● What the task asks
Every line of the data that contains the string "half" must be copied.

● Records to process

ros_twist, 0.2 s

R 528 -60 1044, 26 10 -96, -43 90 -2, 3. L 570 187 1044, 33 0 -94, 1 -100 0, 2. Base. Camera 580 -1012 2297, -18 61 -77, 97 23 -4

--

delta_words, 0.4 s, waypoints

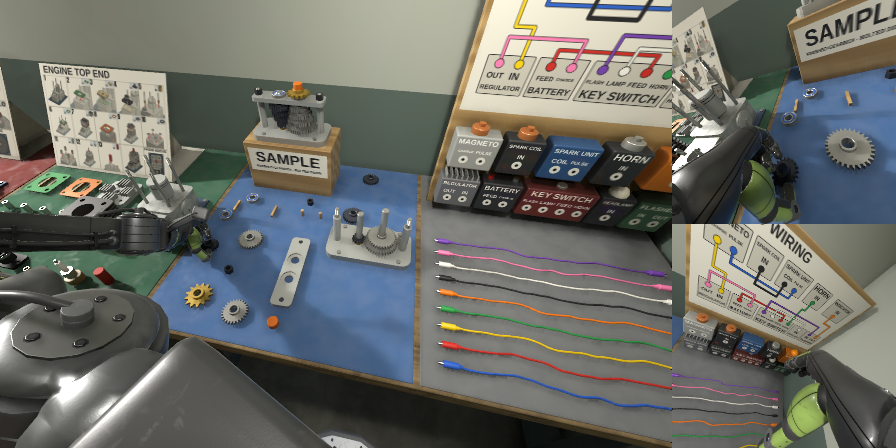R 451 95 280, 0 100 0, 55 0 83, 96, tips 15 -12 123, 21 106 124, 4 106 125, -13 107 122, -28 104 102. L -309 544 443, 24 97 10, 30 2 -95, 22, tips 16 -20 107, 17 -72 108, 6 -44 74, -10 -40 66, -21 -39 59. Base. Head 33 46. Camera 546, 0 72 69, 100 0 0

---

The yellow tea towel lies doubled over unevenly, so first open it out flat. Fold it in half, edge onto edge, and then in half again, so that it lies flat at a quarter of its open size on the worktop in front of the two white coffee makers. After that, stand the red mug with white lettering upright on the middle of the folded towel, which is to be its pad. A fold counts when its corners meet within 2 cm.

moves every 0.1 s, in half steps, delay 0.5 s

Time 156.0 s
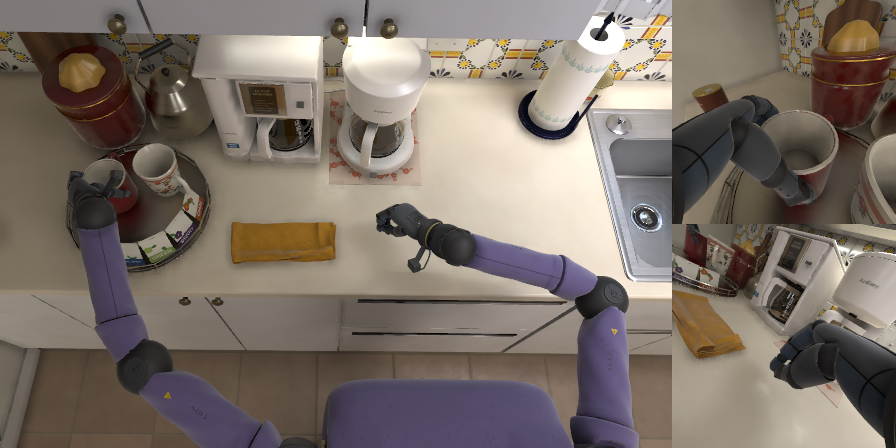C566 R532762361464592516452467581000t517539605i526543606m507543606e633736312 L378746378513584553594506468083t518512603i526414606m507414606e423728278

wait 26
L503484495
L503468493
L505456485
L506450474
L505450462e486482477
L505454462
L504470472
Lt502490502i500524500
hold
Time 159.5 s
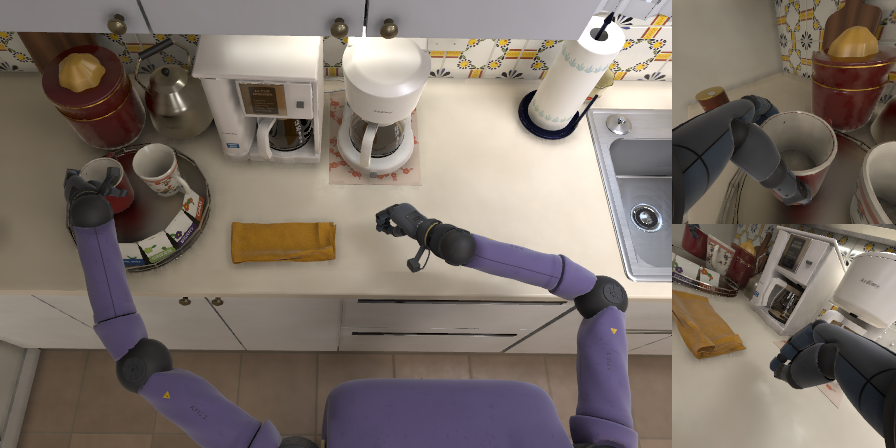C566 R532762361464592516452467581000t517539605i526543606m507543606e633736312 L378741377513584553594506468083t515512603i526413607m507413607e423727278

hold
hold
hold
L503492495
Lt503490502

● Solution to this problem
The yellow tea towel lies doubled over unevenly, so first open it out flat. Fold it in half, edge onto edge, and then in half again, so that it lies flat at a quarter of its open size on the worktop in front of the two white coffee makers. After that, stand the red mug with white lettering upright on the middle of the folded towel, which is to be its pad. A fold counts when its corners meet within 2 cm.
moves every 0.1 s, in half steps, delay 0.5 s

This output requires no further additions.